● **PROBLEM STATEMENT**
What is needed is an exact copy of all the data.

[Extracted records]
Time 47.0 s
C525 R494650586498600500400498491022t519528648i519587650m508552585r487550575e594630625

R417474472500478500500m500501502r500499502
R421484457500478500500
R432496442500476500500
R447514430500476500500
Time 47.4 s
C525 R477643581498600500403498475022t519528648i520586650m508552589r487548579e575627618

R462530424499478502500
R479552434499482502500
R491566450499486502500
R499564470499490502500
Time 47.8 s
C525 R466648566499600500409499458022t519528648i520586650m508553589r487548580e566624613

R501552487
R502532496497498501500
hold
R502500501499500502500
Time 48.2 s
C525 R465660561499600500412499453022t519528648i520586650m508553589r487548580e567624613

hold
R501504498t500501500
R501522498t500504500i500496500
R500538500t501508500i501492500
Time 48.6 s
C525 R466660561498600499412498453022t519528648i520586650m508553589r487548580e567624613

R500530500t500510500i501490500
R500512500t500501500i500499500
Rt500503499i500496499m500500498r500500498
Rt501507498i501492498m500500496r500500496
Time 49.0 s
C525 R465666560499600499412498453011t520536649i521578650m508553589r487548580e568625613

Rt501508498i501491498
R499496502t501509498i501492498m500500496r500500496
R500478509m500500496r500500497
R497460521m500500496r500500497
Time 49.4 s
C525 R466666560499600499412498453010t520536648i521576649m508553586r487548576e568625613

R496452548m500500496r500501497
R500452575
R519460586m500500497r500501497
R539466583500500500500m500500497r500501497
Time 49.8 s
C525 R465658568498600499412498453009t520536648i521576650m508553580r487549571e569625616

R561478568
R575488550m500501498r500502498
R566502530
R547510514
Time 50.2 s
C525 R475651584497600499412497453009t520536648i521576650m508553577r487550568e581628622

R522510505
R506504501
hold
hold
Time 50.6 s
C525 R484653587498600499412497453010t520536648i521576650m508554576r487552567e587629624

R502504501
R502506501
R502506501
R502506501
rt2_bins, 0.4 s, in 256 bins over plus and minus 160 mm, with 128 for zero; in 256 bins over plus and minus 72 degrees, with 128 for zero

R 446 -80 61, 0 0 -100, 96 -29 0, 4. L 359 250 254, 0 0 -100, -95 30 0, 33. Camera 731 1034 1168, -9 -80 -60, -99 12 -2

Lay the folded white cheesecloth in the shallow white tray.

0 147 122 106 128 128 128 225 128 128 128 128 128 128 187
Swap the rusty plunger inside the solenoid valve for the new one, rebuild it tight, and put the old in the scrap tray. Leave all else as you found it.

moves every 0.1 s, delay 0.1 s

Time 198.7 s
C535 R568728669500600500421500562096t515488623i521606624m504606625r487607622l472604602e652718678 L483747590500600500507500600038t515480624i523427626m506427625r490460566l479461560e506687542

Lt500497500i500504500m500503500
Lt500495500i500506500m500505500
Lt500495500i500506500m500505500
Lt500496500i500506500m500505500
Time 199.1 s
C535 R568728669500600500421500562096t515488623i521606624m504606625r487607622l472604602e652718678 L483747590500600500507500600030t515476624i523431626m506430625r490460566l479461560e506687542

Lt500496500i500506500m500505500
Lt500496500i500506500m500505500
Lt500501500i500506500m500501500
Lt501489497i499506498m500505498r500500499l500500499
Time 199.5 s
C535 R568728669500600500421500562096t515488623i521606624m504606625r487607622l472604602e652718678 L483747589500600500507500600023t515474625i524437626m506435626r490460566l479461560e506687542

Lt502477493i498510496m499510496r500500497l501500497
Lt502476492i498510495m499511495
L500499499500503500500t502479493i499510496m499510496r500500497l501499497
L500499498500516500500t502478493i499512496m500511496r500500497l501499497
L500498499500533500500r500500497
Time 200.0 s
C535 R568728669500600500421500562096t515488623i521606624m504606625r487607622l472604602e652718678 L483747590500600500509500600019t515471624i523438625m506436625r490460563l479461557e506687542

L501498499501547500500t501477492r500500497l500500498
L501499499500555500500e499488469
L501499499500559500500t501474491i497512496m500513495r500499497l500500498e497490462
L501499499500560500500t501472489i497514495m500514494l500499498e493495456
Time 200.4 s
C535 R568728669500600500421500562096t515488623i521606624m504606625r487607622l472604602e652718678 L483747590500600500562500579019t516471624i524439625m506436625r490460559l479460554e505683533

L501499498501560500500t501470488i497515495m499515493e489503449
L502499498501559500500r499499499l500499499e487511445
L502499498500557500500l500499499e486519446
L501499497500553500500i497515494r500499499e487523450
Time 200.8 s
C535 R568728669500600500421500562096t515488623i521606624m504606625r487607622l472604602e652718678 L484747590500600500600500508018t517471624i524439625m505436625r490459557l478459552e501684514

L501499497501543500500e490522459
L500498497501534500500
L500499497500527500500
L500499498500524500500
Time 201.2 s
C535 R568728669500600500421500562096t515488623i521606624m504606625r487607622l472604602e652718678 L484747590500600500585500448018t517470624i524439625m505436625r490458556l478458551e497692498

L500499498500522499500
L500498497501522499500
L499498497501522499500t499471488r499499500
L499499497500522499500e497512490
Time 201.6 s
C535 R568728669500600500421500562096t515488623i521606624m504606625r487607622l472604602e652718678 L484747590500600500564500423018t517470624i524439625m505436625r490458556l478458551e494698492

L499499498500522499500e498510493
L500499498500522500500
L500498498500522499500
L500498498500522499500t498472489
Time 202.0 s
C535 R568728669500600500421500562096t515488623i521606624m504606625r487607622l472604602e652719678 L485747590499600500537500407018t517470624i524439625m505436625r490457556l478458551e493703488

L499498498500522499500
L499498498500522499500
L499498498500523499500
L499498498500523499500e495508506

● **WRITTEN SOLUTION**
Time 47.0 s
C525 R494650586498600500400498491022t519528648i519587650m508552585r487550575e594630625

R417474472500478500500m500501502r500499502
R421484457500478500500
R432496442500476500500
R447514430500476500500
Time 47.4 s
C525 R477643581498600500403498475022t519528648i520586650m508552589r487548579e575627618

R462530424499478502500
R479552434499482502500
R491566450499486502500
R499564470499490502500
Time 47.8 s
C525 R466648566499600500409499458022t519528648i520586650m508553589r487548580e566624613

R501552487
R502532496497498501500
hold
R502500501499500502500
Time 48.2 s
C525 R465660561499600500412499453022t519528648i520586650m508553589r487548580e567624613

hold
R501504498t500501500
R501522498t500504500i500496500
R500538500t501508500i501492500
Time 48.6 s
C525 R466660561498600499412498453022t519528648i520586650m508553589r487548580e567624613

R500530500t500510500i501490500
R500512500t500501500i500499500
Rt500503499i500496499m500500498r500500498
Rt501507498i501492498m500500496r500500496
Time 49.0 s
C525 R465666560499600499412498453011t520536649i521578650m508553589r487548580e568625613

Rt501508498i501491498
R499496502t501509498i501492498m500500496r500500496
R500478509m500500496r500500497
R497460521m500500496r500500497
Time 49.4 s
C525 R466666560499600499412498453010t520536648i521576649m508553586r487548576e568625613

R496452548m500500496r500501497
R500452575
R519460586m500500497r500501497
R539466583500500500500m500500497r500501497
Time 49.8 s
C525 R465658568498600499412498453009t520536648i521576650m508553580r487549571e569625616

R561478568
R575488550m500501498r500502498
R566502530
R547510514
Time 50.2 s
C525 R475651584497600499412497453009t520536648i521576650m508553577r487550568e581628622

R522510505
R506504501
hold
hold
Time 50.6 s
C525 R484653587498600499412497453010t520536648i521576650m508554576r487552567e587629624

R502504501
R502506501
R502506501
R502506501
rt2_bins, 0.4 s, in 256 bins over plus and minus 160 mm, with 128 for zero; in 256 bins over plus and minus 72 degrees, with 128 for zero

R 446 -80 61, 0 0 -100, 96 -29 0, 4. L 359 250 254, 0 0 -100, -95 30 0, 33. Camera 731 1034 1168, -9 -80 -60, -99 12 -2

Lay the folded white cheesecloth in the shallow white tray.

0 147 122 106 128 128 128 225 128 128 128 128 128 128 187
Swap the rusty plunger inside the solenoid valve for the new one, rebuild it tight, and put the old in the scrap tray. Leave all else as you found it.

moves every 0.1 s, delay 0.1 s

Time 198.7 s
C535 R568728669500600500421500562096t515488623i521606624m504606625r487607622l472604602e652718678 L483747590500600500507500600038t515480624i523427626m506427625r490460566l479461560e506687542

Lt500497500i500504500m500503500
Lt500495500i500506500m500505500
Lt500495500i500506500m500505500
Lt500496500i500506500m500505500
Time 199.1 s
C535 R568728669500600500421500562096t515488623i521606624m504606625r487607622l472604602e652718678 L483747590500600500507500600030t515476624i523431626m506430625r490460566l479461560e506687542

Lt500496500i500506500m500505500
Lt500496500i500506500m500505500
Lt500501500i500506500m500501500
Lt501489497i499506498m500505498r500500499l500500499
Time 199.5 s
C535 R568728669500600500421500562096t515488623i521606624m504606625r487607622l472604602e652718678 L483747589500600500507500600023t515474625i524437626m506435626r490460566l479461560e506687542

Lt502477493i498510496m499510496r500500497l501500497
Lt502476492i498510495m499511495
L500499499500503500500t502479493i499510496m499510496r500500497l501499497
L500499498500516500500t502478493i499512496m500511496r500500497l501499497
L500498499500533500500r500500497
Time 200.0 s
C535 R568728669500600500421500562096t515488623i521606624m504606625r487607622l472604602e652718678 L483747590500600500509500600019t515471624i523438625m506436625r490460563l479461557e506687542

L501498499501547500500t501477492r500500497l500500498
L501499499500555500500e499488469
L501499499500559500500t501474491i497512496m500513495r500499497l500500498e497490462
L501499499500560500500t501472489i497514495m500514494l500499498e493495456
Time 200.4 s
C535 R568728669500600500421500562096t515488623i521606624m504606625r487607622l472604602e652718678 L483747590500600500562500579019t516471624i524439625m506436625r490460559l479460554e505683533

L501499498501560500500t501470488i497515495m499515493e489503449
L502499498501559500500r499499499l500499499e487511445
L502499498500557500500l500499499e486519446
L501499497500553500500i497515494r500499499e487523450
Time 200.8 s
C535 R568728669500600500421500562096t515488623i521606624m504606625r487607622l472604602e652718678 L484747590500600500600500508018t517471624i524439625m505436625r490459557l478459552e501684514

L501499497501543500500e490522459
L500498497501534500500
L500499497500527500500
L500499498500524500500
Time 201.2 s
C535 R568728669500600500421500562096t515488623i521606624m504606625r487607622l472604602e652718678 L484747590500600500585500448018t517470624i524439625m505436625r490458556l478458551e497692498

L500499498500522499500
L500498497501522499500
L499498497501522499500t499471488r499499500
L499499497500522499500e497512490
Time 201.6 s
C535 R568728669500600500421500562096t515488623i521606624m504606625r487607622l472604602e652718678 L484747590500600500564500423018t517470624i524439625m505436625r490458556l478458551e494698492

L499499498500522499500e498510493
L500499498500522500500
L500498498500522499500
L500498498500522499500t498472489
Time 202.0 s
C535 R568728669500600500421500562096t515488623i521606624m504606625r487607622l472604602e652719678 L485747590499600500537500407018t517470624i524439625m505436625r490457556l478458551e493703488

L499498498500522499500
L499498498500522499500
L499498498500523499500
L499498498500523499500e495508506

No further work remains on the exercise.